- Ethnicity: Arabs
- Location: Mecca – Holy Capital Governorate – Makkah Region
- Religion: Islam

= Albeyari =

Palestinian Arab family

Al-Beyari (Arabic: آل بياري) is an Arab family originally from the village of al-ʿAbbasiyya, located in the Jaffa Governorate of Palestine. The family was historically known for its ownership of large farmlands and citrus orchards, which were among the defining features of the region before 1948. After the Nakba, many members of the family were displaced to nearby countries. Some settled in Jordan, particularly in Amman and Zarqa, while others migrated to the Hejaz region of Saudi Arabia, particularly in Mecca. According to several accounts, the family's early origins go back to the Arabian Peninsula before their migration to Palestine centuries ago, showing the historical connection between the Levant and the Arab heartlands.

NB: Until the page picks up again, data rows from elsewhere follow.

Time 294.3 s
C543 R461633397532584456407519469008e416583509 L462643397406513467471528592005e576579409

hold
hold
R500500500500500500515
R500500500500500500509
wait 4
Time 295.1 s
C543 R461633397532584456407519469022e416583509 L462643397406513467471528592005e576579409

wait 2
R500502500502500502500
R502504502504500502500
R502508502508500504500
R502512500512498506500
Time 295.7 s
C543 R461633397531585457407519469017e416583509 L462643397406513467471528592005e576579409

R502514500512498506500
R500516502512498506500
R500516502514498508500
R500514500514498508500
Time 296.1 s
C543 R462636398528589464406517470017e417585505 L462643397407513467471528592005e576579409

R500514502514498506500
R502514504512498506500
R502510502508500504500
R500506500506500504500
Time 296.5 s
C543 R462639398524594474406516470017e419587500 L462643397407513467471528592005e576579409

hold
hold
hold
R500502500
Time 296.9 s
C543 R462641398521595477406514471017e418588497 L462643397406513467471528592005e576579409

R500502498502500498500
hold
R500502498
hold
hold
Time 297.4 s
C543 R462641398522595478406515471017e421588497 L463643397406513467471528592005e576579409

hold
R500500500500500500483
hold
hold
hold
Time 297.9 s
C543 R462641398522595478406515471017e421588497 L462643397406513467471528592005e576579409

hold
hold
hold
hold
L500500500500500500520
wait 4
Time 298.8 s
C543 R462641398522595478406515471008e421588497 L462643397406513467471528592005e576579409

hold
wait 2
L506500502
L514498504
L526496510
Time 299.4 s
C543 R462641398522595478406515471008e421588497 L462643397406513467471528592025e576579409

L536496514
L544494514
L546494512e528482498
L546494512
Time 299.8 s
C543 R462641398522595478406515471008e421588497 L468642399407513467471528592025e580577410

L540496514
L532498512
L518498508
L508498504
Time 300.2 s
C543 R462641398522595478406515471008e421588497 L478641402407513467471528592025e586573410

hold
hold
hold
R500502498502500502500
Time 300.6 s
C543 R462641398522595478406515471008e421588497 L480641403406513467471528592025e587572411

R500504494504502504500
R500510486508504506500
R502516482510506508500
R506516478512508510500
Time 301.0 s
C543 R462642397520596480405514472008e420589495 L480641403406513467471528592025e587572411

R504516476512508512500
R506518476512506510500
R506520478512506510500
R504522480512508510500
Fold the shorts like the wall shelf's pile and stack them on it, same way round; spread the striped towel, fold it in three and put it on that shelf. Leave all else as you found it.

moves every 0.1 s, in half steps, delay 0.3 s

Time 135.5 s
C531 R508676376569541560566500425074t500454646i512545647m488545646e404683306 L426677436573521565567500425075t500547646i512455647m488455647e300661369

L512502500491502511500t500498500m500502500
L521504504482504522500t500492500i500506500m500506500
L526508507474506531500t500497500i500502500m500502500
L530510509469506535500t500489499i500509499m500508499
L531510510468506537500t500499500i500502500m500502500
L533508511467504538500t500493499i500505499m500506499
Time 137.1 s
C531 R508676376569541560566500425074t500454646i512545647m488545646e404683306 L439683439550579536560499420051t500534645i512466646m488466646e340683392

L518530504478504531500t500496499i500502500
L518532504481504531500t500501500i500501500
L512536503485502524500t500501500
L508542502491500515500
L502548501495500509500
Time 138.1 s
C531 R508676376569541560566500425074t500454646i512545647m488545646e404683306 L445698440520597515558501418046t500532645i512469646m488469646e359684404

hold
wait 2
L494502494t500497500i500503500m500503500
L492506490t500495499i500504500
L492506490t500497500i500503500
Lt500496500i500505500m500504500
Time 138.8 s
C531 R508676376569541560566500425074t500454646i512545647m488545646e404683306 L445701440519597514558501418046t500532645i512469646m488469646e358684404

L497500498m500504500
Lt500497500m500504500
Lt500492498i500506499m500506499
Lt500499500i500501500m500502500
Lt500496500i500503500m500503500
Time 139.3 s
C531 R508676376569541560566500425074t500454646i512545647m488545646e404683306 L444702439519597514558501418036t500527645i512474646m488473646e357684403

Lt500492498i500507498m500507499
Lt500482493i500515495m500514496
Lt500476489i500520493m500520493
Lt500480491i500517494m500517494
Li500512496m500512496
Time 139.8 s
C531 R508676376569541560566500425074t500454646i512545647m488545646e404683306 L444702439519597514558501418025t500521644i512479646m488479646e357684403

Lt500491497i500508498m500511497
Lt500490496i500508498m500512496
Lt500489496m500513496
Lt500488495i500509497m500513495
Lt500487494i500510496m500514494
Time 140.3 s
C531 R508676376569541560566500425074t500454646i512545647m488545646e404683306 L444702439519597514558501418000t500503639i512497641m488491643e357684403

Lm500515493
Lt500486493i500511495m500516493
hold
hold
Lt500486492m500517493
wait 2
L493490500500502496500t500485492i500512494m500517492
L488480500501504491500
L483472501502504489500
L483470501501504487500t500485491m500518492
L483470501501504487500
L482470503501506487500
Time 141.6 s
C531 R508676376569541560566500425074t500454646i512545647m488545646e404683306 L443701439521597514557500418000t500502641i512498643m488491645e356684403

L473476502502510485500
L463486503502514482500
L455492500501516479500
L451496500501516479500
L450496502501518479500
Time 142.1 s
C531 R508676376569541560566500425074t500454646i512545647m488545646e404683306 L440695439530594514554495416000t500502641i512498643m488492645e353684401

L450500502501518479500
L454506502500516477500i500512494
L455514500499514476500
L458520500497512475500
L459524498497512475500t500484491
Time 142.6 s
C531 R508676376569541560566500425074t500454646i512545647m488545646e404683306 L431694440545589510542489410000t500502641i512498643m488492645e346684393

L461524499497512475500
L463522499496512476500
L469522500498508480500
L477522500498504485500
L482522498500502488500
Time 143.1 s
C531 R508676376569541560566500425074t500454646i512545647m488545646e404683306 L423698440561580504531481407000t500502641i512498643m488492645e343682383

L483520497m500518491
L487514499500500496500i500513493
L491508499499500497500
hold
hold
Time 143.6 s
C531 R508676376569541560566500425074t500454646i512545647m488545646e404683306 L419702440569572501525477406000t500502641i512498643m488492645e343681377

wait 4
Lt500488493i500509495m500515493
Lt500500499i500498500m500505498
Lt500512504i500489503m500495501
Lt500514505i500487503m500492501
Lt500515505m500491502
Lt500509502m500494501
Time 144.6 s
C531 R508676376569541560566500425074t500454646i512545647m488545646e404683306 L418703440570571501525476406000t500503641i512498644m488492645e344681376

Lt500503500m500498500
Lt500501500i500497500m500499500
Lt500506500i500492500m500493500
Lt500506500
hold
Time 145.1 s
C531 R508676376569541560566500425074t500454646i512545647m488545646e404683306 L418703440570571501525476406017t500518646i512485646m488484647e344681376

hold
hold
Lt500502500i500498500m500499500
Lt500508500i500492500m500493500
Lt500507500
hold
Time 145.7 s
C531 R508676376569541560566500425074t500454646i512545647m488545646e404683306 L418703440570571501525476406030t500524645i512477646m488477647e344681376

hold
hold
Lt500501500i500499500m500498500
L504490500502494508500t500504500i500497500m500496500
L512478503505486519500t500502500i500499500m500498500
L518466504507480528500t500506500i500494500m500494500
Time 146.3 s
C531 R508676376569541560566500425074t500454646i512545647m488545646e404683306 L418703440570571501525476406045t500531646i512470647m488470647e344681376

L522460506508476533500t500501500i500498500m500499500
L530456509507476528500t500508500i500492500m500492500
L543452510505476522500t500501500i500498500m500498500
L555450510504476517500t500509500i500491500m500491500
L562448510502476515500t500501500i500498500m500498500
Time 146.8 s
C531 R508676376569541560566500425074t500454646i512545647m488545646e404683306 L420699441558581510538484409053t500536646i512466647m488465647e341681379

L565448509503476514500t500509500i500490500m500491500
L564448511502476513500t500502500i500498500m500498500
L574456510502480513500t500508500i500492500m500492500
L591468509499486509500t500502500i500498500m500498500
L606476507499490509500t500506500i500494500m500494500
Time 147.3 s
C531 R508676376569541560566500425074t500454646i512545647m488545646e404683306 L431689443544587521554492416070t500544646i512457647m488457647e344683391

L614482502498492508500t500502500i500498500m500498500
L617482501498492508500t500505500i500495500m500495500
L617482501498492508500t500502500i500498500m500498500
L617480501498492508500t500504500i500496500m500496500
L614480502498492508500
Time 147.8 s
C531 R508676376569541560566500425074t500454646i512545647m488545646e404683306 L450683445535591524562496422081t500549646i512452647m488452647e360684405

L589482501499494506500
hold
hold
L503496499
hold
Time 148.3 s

== Branches and Distribution ==
The Bayari family is spread across several Arab countries. In Palestine, some descendants still possess legal documents confirming their ancestral ownership of agricultural lands. In Jordan, members of the family became active in fields such as trade, education, and small-scale industry. In Syria, the family's presence is mainly in Damascus and nearby cities, where they have long been engaged in commerce and traditional crafts.
In the Gulf states, especially Saudi Arabia, the family is concentrated in Mecca, where a district known as “Hayy al-Bayari” (“Bayari neighborhood”) bears their name.

== Notable Figures ==
Prominent individuals from the Bayari family include:
- Khaled bin Hussein Biyari – Assistant Minister of Defense for Executive Affairs in Saudi Arabia, and former CEO of the Saudi Telecom Company (STC).
- Fahd Al-Bayari – former president of the Al-Wehdat Sports Club in Jordan.
- Hadi Al-Bayari – Tunisian footballer.
- Engineer Samer Al-Bayari (Jordan) – recognized for his contributions to infrastructure and development projects.
- Mrs. Layla Al-Bayari (Syria) – known for her role in education and community service.